Finite element analysis was employed to investigate the maneuver deformation of a floating splined shaft under unit maneuver load. The mechanical model established for analyzing the maneuver deformation of the floating spline is shown in Figure 6. A radial grounded bearing element was defined at the roller bearing K1. Radial and axial grounded bearing elements were defined at the ball bearings K2 and K4. The spline coupling K3 was modeled with an intermediate bearing element simulating radial support between the two components. In the figure, the subscript R denotes radial support stiffness, and the subscript X denotes axial support stiffness. The required splined shaft support stiffness parameters for the calculation are listed in Table 5. The bearing support stiffness is determined by the stiffness of the bearings and the supporting stator casing. The formula for calculating the radial stiffness of the spline [20]is given below:

\$K_t=\sum _{i=1}^z{K}_n{\mathit{cos}}^2\left({\theta }_i+\phi \right)$ (5)

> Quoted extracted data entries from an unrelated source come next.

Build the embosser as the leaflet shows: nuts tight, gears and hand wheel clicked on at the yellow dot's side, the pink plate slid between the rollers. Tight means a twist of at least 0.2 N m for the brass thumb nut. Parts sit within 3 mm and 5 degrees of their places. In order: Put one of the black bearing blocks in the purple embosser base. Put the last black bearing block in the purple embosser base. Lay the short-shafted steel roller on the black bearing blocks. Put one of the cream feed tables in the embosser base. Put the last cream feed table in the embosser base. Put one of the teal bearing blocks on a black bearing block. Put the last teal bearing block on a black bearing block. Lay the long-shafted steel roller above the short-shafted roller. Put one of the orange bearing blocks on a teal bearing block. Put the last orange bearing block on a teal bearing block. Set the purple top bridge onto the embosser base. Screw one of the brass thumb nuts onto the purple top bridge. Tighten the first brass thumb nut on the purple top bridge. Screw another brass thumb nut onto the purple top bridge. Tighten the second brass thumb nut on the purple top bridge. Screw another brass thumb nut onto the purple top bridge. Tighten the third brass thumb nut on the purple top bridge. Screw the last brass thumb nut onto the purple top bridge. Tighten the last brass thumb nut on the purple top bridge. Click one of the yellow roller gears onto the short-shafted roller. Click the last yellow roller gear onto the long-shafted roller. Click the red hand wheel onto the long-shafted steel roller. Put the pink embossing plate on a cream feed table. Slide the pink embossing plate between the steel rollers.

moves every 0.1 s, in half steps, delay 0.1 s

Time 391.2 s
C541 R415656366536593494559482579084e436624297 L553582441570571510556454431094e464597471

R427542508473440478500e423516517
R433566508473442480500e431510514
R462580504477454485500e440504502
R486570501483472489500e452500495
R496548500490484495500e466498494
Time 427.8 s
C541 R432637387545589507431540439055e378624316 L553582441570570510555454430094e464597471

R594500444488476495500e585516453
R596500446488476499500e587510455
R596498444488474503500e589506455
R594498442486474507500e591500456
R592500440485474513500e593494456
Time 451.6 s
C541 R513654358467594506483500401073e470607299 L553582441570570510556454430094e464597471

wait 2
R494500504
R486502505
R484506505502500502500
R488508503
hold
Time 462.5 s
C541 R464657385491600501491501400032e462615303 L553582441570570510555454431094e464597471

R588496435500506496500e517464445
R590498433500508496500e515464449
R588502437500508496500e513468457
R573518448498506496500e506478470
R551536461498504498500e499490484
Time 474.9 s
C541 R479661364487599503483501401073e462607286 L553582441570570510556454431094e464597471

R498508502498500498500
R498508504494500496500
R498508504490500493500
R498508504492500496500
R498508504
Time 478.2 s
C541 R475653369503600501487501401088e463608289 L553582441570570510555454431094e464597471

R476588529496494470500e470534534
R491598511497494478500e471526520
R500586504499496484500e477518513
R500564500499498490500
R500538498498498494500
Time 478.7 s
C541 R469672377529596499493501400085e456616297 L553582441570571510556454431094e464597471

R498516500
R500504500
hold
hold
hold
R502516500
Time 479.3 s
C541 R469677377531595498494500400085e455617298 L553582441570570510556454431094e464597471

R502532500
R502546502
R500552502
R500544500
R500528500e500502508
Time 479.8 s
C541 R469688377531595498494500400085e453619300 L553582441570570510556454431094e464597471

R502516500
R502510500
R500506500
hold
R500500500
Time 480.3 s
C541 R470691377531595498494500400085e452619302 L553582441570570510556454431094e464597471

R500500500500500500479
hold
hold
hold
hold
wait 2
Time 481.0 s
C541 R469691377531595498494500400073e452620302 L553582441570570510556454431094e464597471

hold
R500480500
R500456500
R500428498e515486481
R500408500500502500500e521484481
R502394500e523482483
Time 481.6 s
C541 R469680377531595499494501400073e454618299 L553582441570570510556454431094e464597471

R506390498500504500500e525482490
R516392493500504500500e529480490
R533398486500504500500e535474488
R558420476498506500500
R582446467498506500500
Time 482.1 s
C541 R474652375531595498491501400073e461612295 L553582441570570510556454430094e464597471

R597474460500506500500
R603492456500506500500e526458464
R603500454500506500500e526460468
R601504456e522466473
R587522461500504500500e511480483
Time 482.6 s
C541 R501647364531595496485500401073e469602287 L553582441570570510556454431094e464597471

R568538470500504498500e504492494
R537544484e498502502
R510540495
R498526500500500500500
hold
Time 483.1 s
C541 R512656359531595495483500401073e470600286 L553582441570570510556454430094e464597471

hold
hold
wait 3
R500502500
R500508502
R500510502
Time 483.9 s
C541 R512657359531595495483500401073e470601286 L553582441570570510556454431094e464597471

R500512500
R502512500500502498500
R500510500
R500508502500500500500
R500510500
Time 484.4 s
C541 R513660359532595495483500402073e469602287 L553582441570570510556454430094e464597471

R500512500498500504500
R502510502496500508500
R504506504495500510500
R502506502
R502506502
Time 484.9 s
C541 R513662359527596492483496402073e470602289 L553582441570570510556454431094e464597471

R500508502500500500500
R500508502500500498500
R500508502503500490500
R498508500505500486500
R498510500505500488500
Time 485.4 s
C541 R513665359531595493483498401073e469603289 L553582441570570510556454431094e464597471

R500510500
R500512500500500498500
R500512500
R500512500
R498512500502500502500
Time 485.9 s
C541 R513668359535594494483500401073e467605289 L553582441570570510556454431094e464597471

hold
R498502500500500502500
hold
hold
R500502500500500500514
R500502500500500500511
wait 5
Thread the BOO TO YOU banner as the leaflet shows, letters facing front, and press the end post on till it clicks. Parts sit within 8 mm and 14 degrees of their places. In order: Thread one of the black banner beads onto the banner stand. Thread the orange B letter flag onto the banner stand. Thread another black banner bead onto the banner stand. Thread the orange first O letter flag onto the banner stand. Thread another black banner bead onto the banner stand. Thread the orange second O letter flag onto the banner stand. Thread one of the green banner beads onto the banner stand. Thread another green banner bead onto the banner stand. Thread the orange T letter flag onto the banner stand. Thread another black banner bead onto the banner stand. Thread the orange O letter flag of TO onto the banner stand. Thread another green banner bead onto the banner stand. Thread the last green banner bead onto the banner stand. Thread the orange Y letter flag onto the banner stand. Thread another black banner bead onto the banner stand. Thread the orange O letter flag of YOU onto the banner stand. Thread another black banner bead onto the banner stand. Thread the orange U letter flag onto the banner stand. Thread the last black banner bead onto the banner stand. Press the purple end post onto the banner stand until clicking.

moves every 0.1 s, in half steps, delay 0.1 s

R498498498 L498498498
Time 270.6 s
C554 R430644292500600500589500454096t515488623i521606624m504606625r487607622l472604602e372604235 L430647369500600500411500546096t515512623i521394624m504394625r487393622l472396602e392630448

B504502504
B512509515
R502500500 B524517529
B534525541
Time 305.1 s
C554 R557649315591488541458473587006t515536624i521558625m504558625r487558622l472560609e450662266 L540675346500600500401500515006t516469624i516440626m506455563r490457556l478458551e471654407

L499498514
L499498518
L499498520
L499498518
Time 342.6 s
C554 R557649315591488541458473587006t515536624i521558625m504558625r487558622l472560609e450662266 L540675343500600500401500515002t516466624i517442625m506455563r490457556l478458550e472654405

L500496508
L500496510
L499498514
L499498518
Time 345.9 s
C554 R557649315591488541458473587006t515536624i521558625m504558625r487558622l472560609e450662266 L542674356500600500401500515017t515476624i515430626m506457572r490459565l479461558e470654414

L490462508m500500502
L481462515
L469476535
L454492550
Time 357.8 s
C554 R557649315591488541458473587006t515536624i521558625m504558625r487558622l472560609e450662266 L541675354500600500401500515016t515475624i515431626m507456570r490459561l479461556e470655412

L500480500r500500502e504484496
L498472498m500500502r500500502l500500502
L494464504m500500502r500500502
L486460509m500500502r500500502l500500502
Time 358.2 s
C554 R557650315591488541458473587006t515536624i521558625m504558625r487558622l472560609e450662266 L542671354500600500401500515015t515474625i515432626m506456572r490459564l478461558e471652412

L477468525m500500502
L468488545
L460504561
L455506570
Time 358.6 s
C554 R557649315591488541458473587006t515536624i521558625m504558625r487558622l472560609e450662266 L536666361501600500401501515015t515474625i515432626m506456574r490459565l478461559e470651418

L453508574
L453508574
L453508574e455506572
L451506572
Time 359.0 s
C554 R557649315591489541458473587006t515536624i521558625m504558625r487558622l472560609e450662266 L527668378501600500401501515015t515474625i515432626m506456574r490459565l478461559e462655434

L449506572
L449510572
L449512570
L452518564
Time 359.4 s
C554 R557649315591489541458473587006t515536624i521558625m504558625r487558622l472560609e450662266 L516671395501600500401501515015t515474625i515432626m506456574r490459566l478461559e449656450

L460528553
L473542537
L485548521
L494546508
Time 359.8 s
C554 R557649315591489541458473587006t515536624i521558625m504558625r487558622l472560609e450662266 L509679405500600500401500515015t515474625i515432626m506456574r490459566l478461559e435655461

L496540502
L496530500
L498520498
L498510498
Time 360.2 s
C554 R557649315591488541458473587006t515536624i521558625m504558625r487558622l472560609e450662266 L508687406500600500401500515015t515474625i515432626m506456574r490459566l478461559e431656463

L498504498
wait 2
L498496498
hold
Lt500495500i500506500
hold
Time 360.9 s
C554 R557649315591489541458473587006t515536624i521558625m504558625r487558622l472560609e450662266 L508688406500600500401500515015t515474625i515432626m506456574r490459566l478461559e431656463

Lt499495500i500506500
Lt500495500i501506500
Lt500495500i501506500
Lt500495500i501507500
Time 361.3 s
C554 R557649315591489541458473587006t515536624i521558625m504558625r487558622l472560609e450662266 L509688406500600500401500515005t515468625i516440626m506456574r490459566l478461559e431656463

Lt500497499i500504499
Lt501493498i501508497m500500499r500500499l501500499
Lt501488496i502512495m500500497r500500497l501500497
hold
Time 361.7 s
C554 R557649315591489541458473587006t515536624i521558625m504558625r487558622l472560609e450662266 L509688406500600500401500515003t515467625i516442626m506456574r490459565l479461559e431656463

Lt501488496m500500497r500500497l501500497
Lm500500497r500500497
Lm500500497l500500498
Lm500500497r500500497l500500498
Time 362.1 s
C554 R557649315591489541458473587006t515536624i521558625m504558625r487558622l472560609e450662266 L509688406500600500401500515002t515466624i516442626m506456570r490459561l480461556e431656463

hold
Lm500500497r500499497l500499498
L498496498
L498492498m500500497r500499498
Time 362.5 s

where: refer to Figure 7, z is the number of spline teeth; ${\theta }_i$ is the circumferential angle of the contact point of the i-th tooth of the spline located on the radius of the pitch circle; φ is the contact pressure angle of the spline; $K_n$ is the normal stiffness of the spline, which can be obtained by first calculating the displacement (i.e., compliance) of the single-tooth model caused by applying a unit load in the normal direction, and then taking its reciprocal.

In the finite element model, apply the unit dynamic loads listed in Table 4 respectively, and calculate the misalignment amount of the floating spline under the unit dynamic loads. Collate the calculated data to form the spline pair misalignment matrix [U], which is specifically expressed as:

$$\left[U\right]=\left[\begin{array}{ccc}{u}_X^X& u_X^R& u_X^{\theta }\\ e^X& e^R& e^{\theta }\\ {\alpha }^X& {\alpha }^R& {\alpha }^{\theta }\end{array}\right]$$

(6)

where: the data superscript X in the first column of the matrix [U] denotes the misalignment due to unit axial overload, the data superscript R in the second column denotes the misalignment due to unit radial overload, and the data superscript$\theta$ in the third column denotes the misalignment due to unit gyroscopic moment; and the data in the first row of the matrix [U] is the axial misalignment, the data in the second row is the radial misalignment, and the data in the third row is the angular misalignment.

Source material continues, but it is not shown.